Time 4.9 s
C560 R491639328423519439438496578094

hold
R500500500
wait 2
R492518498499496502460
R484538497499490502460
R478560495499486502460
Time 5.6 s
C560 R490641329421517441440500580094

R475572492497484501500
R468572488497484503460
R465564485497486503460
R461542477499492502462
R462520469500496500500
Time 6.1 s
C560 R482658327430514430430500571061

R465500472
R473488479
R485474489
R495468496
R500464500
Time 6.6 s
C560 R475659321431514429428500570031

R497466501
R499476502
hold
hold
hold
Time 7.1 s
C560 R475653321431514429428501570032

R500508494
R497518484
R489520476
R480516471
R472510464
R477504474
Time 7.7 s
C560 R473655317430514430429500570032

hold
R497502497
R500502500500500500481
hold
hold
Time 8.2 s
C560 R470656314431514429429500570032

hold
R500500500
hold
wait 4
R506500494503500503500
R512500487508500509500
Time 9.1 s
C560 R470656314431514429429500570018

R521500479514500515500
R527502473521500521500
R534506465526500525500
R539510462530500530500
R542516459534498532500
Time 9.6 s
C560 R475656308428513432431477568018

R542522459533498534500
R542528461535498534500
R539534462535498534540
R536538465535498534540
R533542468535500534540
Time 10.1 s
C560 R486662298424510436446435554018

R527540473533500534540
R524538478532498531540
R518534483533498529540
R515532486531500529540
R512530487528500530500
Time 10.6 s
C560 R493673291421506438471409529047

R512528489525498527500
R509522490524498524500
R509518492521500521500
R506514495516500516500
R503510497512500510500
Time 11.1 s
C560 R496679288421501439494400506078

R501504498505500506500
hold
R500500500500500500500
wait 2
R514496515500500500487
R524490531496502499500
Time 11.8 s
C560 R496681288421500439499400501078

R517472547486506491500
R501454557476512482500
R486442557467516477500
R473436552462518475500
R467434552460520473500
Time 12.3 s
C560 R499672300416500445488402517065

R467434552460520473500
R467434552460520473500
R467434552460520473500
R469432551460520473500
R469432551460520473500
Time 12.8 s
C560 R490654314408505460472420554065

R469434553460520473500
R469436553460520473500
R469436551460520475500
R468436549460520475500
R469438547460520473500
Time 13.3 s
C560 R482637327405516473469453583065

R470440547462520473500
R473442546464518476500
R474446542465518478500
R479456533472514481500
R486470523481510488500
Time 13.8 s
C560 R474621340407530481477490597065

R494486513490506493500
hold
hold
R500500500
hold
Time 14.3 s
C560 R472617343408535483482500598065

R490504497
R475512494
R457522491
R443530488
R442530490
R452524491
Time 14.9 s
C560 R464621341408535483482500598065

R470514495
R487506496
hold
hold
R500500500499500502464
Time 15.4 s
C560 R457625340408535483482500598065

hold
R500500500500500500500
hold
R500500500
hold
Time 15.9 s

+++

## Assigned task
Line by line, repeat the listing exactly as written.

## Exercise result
Time 4.9 s
C560 R491639328423519439438496578094

hold
R500500500
wait 2
R492518498499496502460
R484538497499490502460
R478560495499486502460
Time 5.6 s
C560 R490641329421517441440500580094

R475572492497484501500
R468572488497484503460
R465564485497486503460
R461542477499492502462
R462520469500496500500
Time 6.1 s
C560 R482658327430514430430500571061

R465500472
R473488479
R485474489
R495468496
R500464500
Time 6.6 s
C560 R475659321431514429428500570031

R497466501
R499476502
hold
hold
hold
Time 7.1 s
C560 R475653321431514429428501570032

R500508494
R497518484
R489520476
R480516471
R472510464
R477504474
Time 7.7 s
C560 R473655317430514430429500570032

hold
R497502497
R500502500500500500481
hold
hold
Time 8.2 s
C560 R470656314431514429429500570032

hold
R500500500
hold
wait 4
R506500494503500503500
R512500487508500509500
Time 9.1 s
C560 R470656314431514429429500570018

R521500479514500515500
R527502473521500521500
R534506465526500525500
R539510462530500530500
R542516459534498532500
Time 9.6 s
C560 R475656308428513432431477568018

R542522459533498534500
R542528461535498534500
R539534462535498534540
R536538465535498534540
R533542468535500534540
Time 10.1 s
C560 R486662298424510436446435554018

R527540473533500534540
R524538478532498531540
R518534483533498529540
R515532486531500529540
R512530487528500530500
Time 10.6 s
C560 R493673291421506438471409529047

R512528489525498527500
R509522490524498524500
R509518492521500521500
R506514495516500516500
R503510497512500510500
Time 11.1 s
C560 R496679288421501439494400506078

R501504498505500506500
hold
R500500500500500500500
wait 2
R514496515500500500487
R524490531496502499500
Time 11.8 s
C560 R496681288421500439499400501078

R517472547486506491500
R501454557476512482500
R486442557467516477500
R473436552462518475500
R467434552460520473500
Time 12.3 s
C560 R499672300416500445488402517065

R467434552460520473500
R467434552460520473500
R467434552460520473500
R469432551460520473500
R469432551460520473500
Time 12.8 s
C560 R490654314408505460472420554065

R469434553460520473500
R469436553460520473500
R469436551460520475500
R468436549460520475500
R469438547460520473500
Time 13.3 s
C560 R482637327405516473469453583065

R470440547462520473500
R473442546464518476500
R474446542465518478500
R479456533472514481500
R486470523481510488500
Time 13.8 s
C560 R474621340407530481477490597065

R494486513490506493500
hold
hold
R500500500
hold
Time 14.3 s
C560 R472617343408535483482500598065

R490504497
R475512494
R457522491
R443530488
R442530490
R452524491
Time 14.9 s
C560 R464621341408535483482500598065

R470514495
R487506496
hold
hold
R500500500499500502464
Time 15.4 s
C560 R457625340408535483482500598065

hold
R500500500500500500500
hold
R500500500
hold
Time 15.9 s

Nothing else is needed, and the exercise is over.